For decades, the 33 public-run universities in Kenya have been in decline. Many facilities lack a library and reference study materials, and even basic accessories such as chairs and tables, with many institutions having no Internet access. Buildings have fallen into disrepair and a lack of upkeep, leaving students in classes with leaking roofs. Technological equipment such as computers are non-existent at many universities. Due to the enormous cost of education, the majority of Kenyan youth enroll in the lower-cost public universities, which has led to large classrooms and a lack of teaching personnel.

For years, successive governments have conducted attacks on public education, particularly in the 1990s when the government adopted a market-based approach to education, promoting for-profit schools and universities and gutted funding for public schools.

At the other end, the government has made available unlimited funding, supplemented with $1.1 billion per year in aid from the United States, to carry out the US-backed war in Somalia. The government’s claim of “no money” for the deteriorating university system is belied by the fact that Kenya is one of the most socially polarized countries on earth. Sitting atop the heights of Kenyan society are 16 individuals and companies holding more than $22 billion, including President Uhuru Kenyatta, valued at $500 million, while the vast majority of the population of 50 million live in abject poverty.
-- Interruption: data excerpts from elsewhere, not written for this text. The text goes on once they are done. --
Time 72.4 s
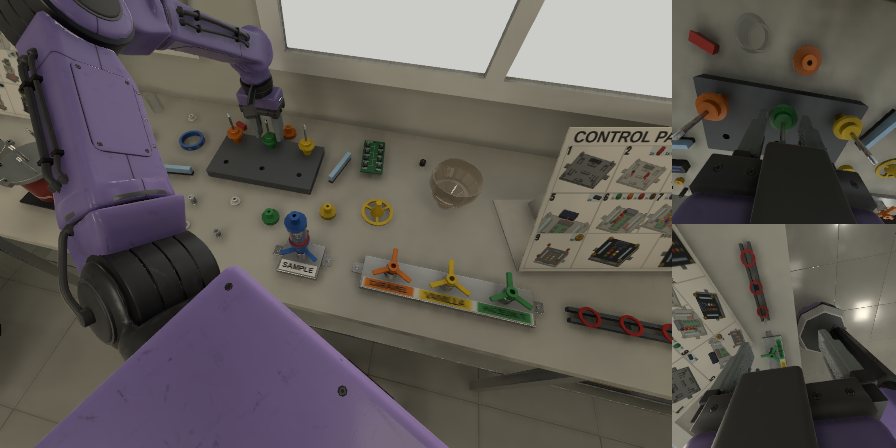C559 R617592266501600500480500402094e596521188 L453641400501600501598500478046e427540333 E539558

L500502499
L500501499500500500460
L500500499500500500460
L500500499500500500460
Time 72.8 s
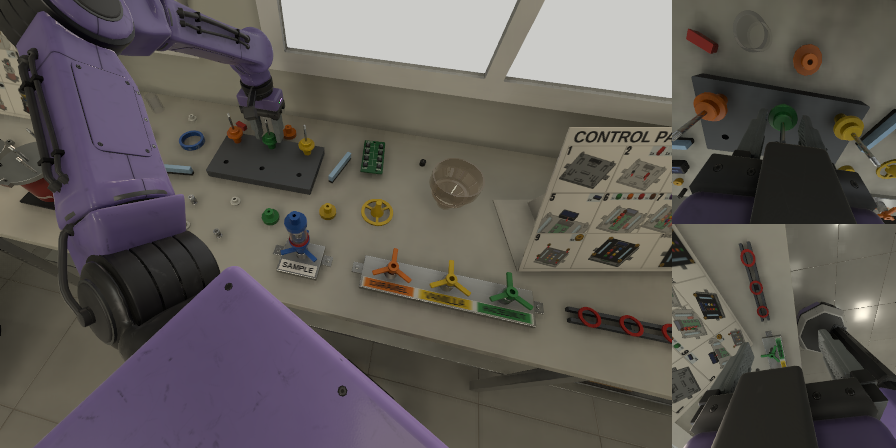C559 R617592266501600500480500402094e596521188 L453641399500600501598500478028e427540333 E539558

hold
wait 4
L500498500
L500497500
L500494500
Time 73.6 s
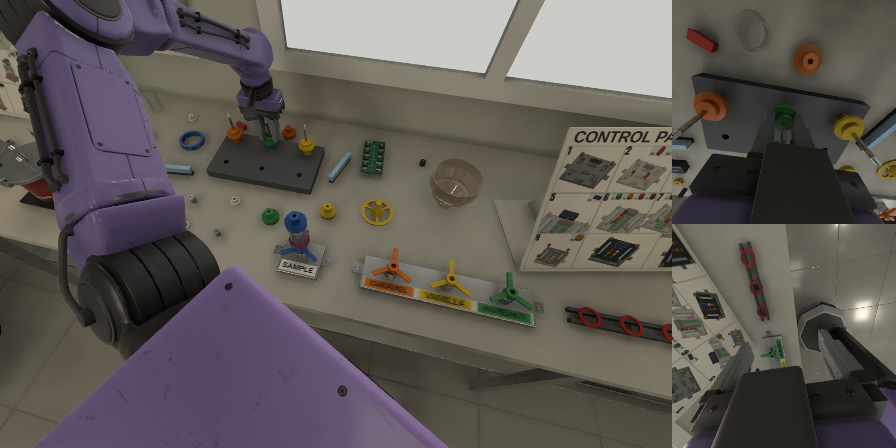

According to the World Bank, the majority of Kenyans make less than $3 per day.

The government of President Kenyatta has displayed nothing but scorn and contempt for strikes and protests, and the ruling government has made its hostility to the Kenyan masses clear with statements declaring such struggles illegal and without merit. To this end, security forces have brutally suppressed these struggles, resulting in scores of deaths. Underlying this approach is the palpable fear within the Kenyan ruling class of a social explosion beyond its control.
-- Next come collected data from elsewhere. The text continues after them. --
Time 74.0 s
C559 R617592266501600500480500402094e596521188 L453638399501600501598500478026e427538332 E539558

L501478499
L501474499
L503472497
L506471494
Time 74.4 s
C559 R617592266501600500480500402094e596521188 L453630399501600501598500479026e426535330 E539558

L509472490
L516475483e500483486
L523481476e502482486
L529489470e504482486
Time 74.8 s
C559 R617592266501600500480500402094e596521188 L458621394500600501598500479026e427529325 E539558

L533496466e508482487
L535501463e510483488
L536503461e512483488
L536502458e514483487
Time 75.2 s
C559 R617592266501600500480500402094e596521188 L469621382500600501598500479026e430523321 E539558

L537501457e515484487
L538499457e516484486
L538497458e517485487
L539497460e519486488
As for the role played by the UASU and KMPDU, as well as the entire Kenyan trade union apparatus, these organizations function as a labor enforcement mechanism to suppress class struggle, as well as to tie workers to the tyranny of the profit system. The unions, whose leadership consists of figures comprising the Kenyan bourgeoisie, seek above all to stifle a fight by workers against capitalism, which is the true source of social misery experienced by the Kenyan working class.